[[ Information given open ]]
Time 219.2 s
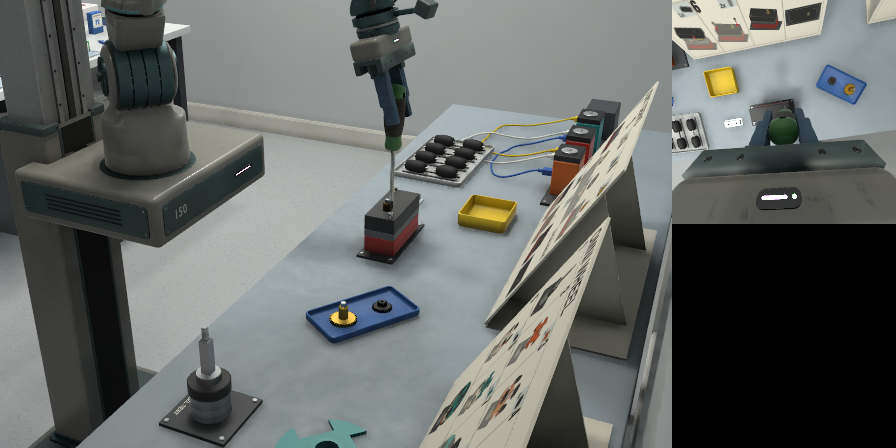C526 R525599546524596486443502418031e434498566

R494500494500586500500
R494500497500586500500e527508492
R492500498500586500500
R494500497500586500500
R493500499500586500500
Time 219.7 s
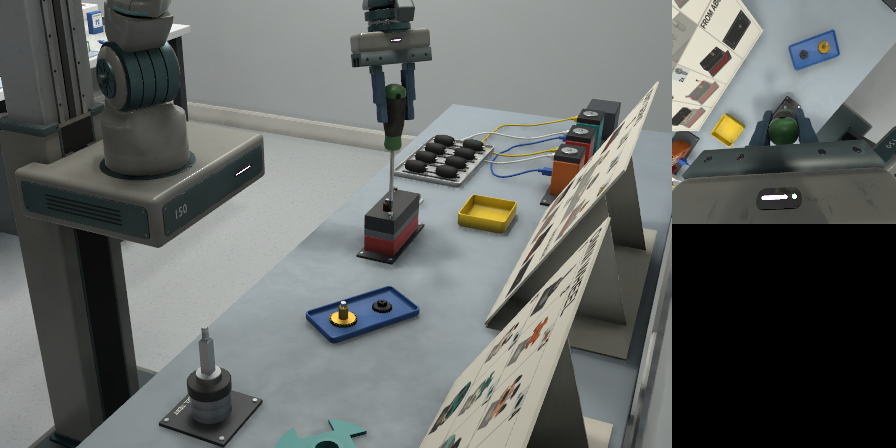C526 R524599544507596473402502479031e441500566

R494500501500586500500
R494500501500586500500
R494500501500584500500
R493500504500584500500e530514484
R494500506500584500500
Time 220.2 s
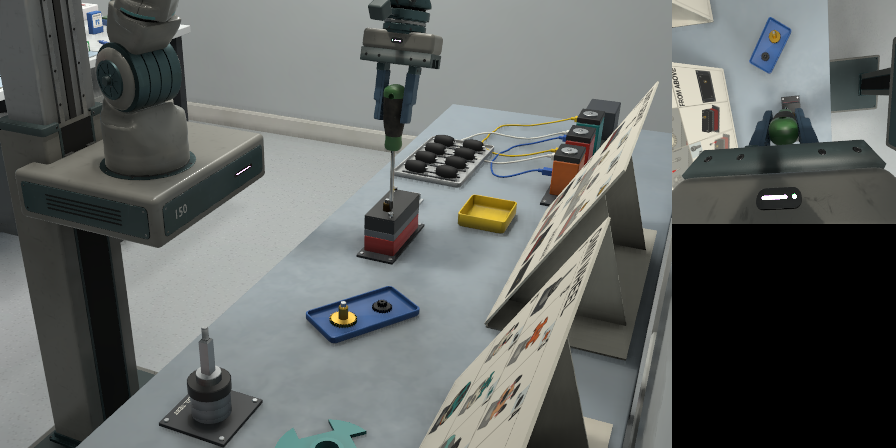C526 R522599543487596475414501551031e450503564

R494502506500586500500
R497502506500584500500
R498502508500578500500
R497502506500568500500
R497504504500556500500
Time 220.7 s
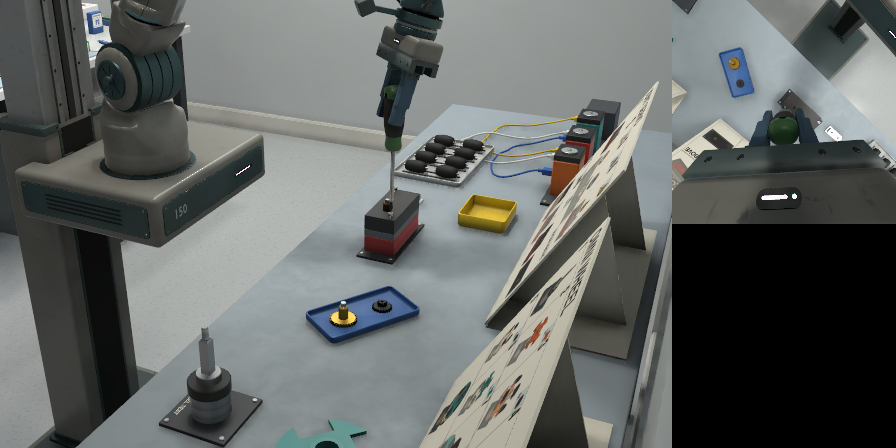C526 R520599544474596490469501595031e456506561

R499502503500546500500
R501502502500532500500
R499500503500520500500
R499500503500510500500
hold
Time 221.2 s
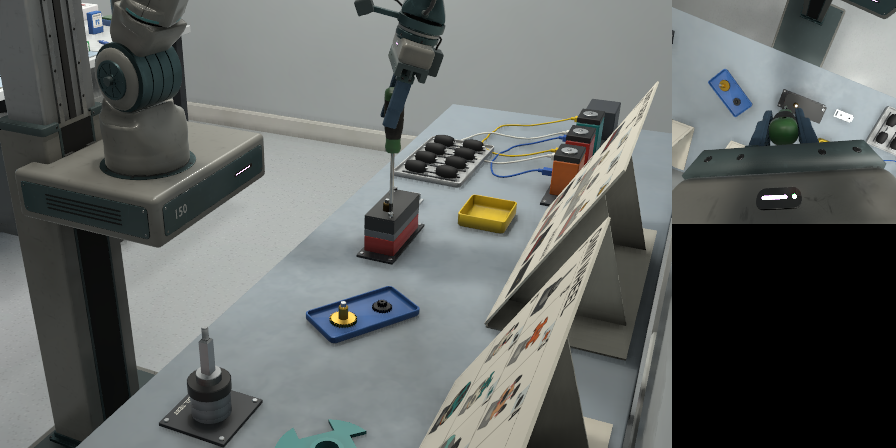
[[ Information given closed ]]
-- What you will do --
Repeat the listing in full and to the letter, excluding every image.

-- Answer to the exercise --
Time 219.2 s
C526 R525599546524596486443502418031e434498566

R494500494500586500500
R494500497500586500500e527508492
R492500498500586500500
R494500497500586500500
R493500499500586500500
Time 219.7 s
C526 R524599544507596473402502479031e441500566

R494500501500586500500
R494500501500586500500
R494500501500584500500
R493500504500584500500e530514484
R494500506500584500500
Time 220.2 s
C526 R522599543487596475414501551031e450503564

R494502506500586500500
R497502506500584500500
R498502508500578500500
R497502506500568500500
R497504504500556500500
Time 220.7 s
C526 R520599544474596490469501595031e456506561

R499502503500546500500
R501502502500532500500
R499500503500520500500
R499500503500510500500
hold
Time 221.2 s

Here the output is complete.